Wild Blood
- First edition cover 1999
- Author: Kate Thompson
- Cover artist: Darren Lock
- Language: English
- Series: Switchers Trilogy
- Genre: Fantasy
- Publisher: The Bodley Head
- Publication date: 1999
- Publication place: Ireland
- Pages: 167
- Preceded by: Midnight's Choice

= Wild Blood (novel) =

Fantasy novel by Kate Thompson

Wild Blood (1999) is a fantasy novel by British-Irish writer Kate Thompson. It concludes the stories of Tess, a young Irish shapeshifter (or "Switcher", as they are called in the novel), and Kevin, a former Switcher. It also introduces several other characters, such as Tess's three cousins and their father Maurice.

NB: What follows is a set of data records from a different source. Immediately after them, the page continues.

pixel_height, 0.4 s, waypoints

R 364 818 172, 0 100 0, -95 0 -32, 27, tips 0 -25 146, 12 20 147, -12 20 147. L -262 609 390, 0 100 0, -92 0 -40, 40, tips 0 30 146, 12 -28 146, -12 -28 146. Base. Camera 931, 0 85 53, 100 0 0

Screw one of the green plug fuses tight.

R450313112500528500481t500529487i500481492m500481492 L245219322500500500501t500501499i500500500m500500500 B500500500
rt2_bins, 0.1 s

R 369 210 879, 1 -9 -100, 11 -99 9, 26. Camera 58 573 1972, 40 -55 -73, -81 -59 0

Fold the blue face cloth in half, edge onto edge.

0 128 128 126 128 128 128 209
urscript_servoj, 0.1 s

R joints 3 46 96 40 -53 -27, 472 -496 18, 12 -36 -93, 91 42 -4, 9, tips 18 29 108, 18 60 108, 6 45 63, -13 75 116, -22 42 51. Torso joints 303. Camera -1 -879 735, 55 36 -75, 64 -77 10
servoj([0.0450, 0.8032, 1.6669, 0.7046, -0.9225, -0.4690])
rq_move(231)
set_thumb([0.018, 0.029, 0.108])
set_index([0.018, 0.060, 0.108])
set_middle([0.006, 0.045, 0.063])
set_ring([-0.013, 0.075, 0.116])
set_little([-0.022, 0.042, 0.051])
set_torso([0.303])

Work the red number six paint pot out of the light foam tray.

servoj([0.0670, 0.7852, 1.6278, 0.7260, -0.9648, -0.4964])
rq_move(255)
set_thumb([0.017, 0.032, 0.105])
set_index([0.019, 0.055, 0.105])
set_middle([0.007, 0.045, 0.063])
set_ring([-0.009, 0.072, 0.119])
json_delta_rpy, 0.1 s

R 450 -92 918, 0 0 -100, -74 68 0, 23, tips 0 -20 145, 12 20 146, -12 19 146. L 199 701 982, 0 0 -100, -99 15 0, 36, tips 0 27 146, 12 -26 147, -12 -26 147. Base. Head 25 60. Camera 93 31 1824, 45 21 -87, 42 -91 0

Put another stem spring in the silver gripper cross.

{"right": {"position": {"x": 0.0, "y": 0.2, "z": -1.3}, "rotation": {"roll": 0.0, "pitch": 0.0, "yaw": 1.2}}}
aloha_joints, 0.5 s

The plot deals with the events leading up to Tess's fifteenth birthday, the day on which all Switchers lose their powers forever and must choose a permanent form in which to spend the rest of their lives.

The audiobook narrated by Frances Tomelty was released in February 2002.

==Plot==

===Setting===
The (very short) first chapter of this book takes place in Dublin, however the majority of the book is set in County Clare, in Western Ireland. The story begins a few days before Tess' fifteenth birthday.

===Plot introduction===
Tess is sent to stay with her cousins while her parents are on holiday, but unfortunately finds that her fifteenth birthday will fall while she is still away from home. As she struggles with the choice of what permanent form to take when she loses her powers; a choice in which a mysterious and chilling force soon takes an interest.

===Plot summary===
At her cousins' farm, Tess discovers that the house is infested with rats, which enrages her (easily angered) uncle Maurice, who is planning to sell the nearby wood for development. Tess' cousin Orla protests, but when she mentions 'Uncle Declan', Maurice becomes furious, and terrifies them all into silence.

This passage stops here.